For the rest of the world, Hurricane Katrina and the aftermath of her horrible devastation are receding images in the rear view mirror; images replaced by other natural and man-made disasters of bigger and nastier proportions. To the rest of the world what happened in New Orleans is fast becoming a series of footnotes in history’s troubled narrative. But, for the people of New Orleans, the nightmare is far from over. Zeitoun is just one man’s story. A man who stayed to wait out the storm. A man who tried to help those in need wherever and however he could. A man caught up in racial profiling, prejudices, and fast-ignited bad judgements. There were hundred of stories just like his. Dave Eggers makes the story more interesting than run of the mill.
When it was all said and done, I had to wonder about Zeitoun’s character. Here was a man who stubbornly made his wife and child walk four hours one way on a beach to reach a rock formation he could see in the distance.

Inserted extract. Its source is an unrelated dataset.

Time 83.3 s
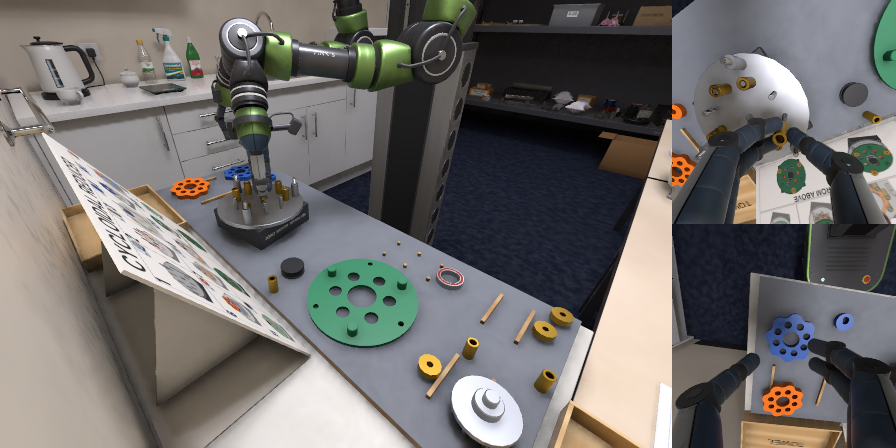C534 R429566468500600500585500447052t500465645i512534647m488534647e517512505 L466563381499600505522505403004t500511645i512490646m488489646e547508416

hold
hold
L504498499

As an aside, I tried to not let the rest of Zeitoun’s public story change how I read Eggers’s book. Like everyone else, I Googled Zeitoun and found out about his violent behavior towards his wife and their legal battles. So sad.
Quotes to quote, “The winds were still many days from being relevant to his life” (p 24).
Author fact: Dave Eggers was born in Boston and is my age.
Book trivia: Oddly enough, even though there are photographs in Zeitoun they are of his family and not what everyone would expect, of the devastation in New Orleans.
Nancy said: Nancy outlines the basic plot of Zeitoun.
BookLust Twist: from Book Lust To Go in the chapter called “News From N’Orleans” (p 155).